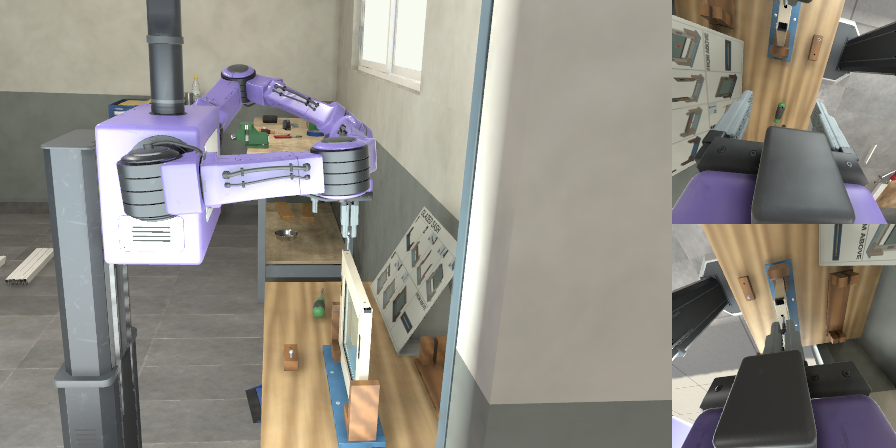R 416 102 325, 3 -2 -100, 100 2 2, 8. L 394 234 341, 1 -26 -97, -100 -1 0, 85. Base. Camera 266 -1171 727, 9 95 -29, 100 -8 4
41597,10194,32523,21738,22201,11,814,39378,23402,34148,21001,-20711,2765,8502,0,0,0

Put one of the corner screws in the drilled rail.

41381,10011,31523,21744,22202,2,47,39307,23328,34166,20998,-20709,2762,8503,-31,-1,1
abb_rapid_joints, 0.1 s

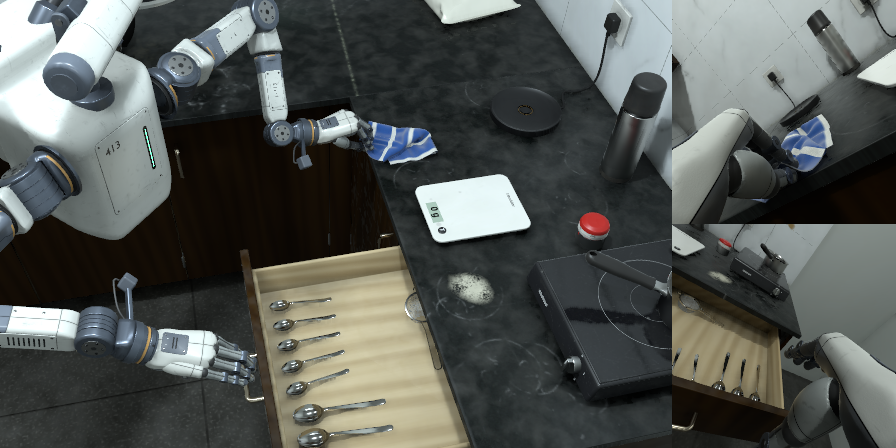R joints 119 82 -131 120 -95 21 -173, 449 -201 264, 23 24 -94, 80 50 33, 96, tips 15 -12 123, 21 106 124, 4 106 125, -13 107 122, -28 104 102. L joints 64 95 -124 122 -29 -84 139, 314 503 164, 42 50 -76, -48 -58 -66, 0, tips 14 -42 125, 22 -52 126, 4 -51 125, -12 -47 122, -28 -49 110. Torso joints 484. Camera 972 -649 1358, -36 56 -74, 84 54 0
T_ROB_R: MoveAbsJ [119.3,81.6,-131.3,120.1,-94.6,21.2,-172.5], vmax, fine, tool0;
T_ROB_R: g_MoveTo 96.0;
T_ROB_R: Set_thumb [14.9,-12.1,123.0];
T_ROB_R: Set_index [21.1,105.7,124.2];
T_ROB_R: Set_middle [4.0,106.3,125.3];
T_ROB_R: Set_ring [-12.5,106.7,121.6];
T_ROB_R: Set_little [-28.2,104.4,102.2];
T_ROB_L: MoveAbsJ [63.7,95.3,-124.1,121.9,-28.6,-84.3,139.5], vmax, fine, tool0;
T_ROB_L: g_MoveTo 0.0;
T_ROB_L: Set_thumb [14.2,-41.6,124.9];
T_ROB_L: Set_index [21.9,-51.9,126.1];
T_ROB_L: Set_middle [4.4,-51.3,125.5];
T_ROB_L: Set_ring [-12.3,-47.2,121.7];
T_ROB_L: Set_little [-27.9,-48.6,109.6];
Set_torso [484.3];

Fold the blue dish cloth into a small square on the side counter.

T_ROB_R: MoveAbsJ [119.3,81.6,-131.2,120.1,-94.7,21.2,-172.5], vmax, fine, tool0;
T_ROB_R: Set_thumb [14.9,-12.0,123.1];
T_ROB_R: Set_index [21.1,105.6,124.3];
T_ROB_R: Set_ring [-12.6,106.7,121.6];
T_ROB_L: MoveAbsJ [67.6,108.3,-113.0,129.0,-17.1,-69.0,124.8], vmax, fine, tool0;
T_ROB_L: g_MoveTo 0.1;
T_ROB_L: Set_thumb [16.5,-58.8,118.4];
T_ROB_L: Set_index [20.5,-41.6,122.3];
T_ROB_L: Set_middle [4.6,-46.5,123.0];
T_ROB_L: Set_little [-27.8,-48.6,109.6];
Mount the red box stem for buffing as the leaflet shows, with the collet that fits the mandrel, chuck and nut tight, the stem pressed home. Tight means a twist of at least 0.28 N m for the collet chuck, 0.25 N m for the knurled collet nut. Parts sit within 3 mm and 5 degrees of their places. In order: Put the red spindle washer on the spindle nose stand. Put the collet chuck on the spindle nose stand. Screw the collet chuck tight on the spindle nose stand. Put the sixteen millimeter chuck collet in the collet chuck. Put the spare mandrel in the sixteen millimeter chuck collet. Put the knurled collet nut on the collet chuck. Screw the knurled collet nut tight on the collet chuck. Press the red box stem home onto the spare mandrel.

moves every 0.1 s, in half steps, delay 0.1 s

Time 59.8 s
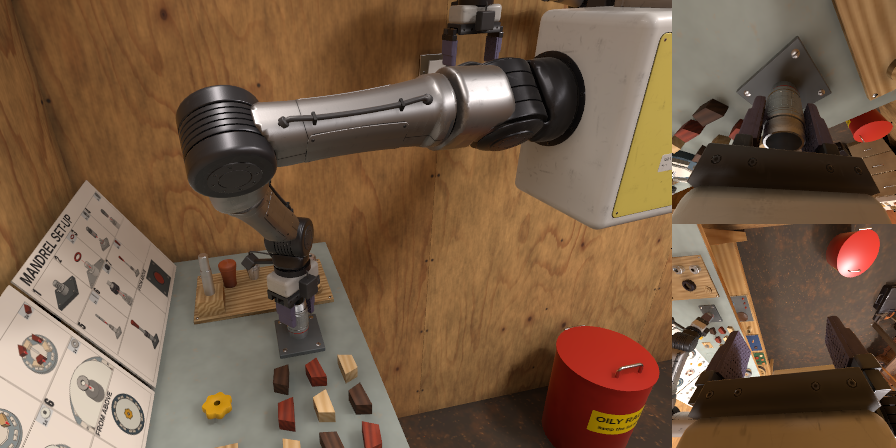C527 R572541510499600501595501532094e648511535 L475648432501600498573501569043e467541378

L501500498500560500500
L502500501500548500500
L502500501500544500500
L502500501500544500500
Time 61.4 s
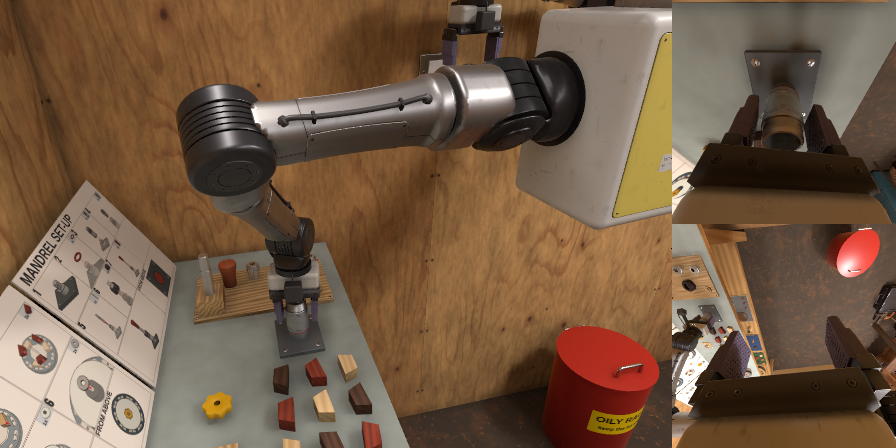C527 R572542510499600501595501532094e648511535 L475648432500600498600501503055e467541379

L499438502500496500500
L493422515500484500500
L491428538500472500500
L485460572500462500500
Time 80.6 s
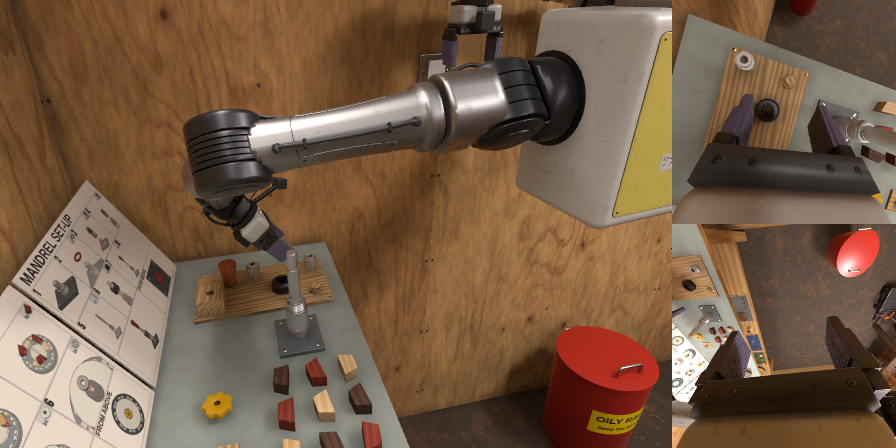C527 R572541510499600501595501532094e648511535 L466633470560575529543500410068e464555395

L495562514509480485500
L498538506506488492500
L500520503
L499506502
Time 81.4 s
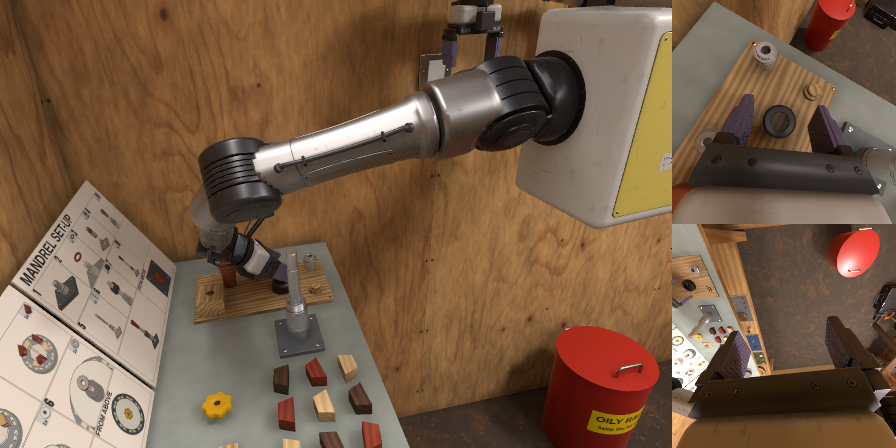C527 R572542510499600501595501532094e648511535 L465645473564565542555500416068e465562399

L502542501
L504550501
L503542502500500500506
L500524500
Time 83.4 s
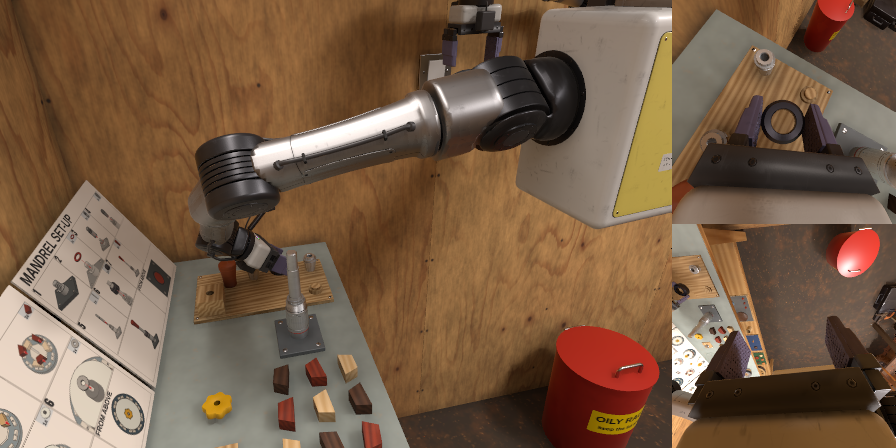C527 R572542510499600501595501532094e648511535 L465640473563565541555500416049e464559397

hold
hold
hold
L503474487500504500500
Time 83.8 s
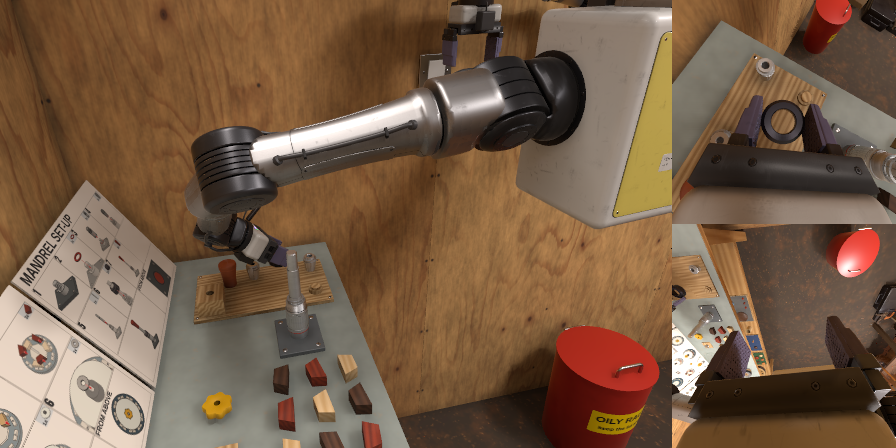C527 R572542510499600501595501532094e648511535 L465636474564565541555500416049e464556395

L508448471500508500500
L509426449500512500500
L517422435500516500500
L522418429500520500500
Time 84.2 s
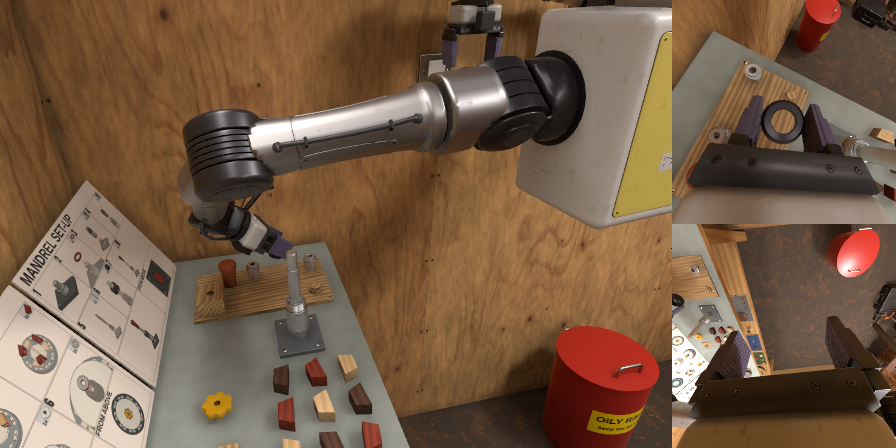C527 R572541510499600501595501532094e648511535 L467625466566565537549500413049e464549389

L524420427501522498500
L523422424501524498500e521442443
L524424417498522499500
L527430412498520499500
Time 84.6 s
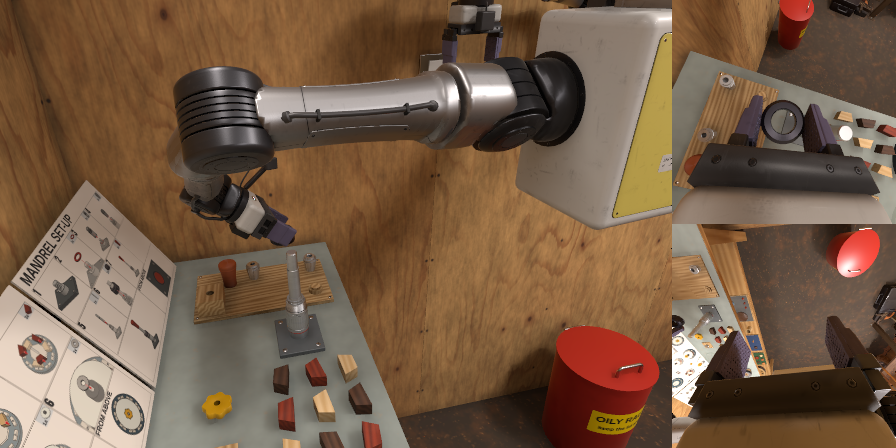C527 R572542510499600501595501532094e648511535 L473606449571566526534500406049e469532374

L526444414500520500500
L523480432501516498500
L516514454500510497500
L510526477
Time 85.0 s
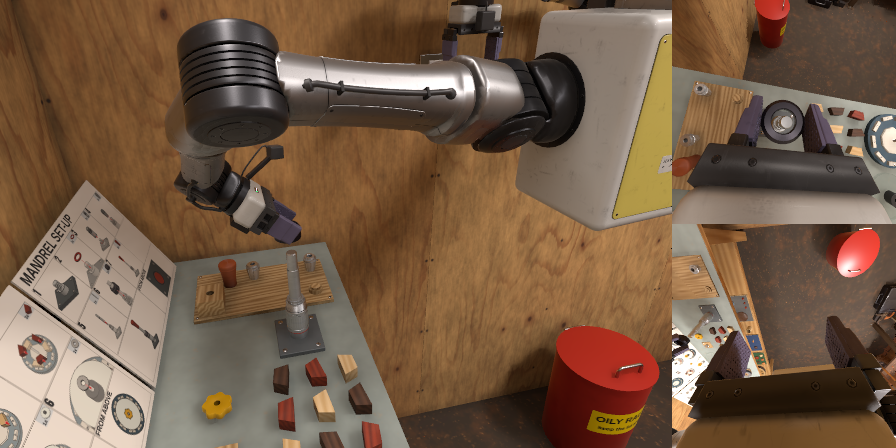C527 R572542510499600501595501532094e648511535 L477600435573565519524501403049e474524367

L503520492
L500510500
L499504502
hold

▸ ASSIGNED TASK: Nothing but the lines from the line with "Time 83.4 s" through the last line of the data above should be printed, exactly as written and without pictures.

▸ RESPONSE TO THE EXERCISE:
Time 83.4 s
C527 R572542510499600501595501532094e648511535 L465640473563565541555500416049e464559397

hold
hold
hold
L503474487500504500500
Time 83.8 s
C527 R572542510499600501595501532094e648511535 L465636474564565541555500416049e464556395

L508448471500508500500
L509426449500512500500
L517422435500516500500
L522418429500520500500
Time 84.2 s
C527 R572541510499600501595501532094e648511535 L467625466566565537549500413049e464549389

L524420427501522498500
L523422424501524498500e521442443
L524424417498522499500
L527430412498520499500
Time 84.6 s
C527 R572542510499600501595501532094e648511535 L473606449571566526534500406049e469532374

L526444414500520500500
L523480432501516498500
L516514454500510497500
L510526477
Time 85.0 s
C527 R572542510499600501595501532094e648511535 L477600435573565519524501403049e474524367

L503520492
L500510500
L499504502
hold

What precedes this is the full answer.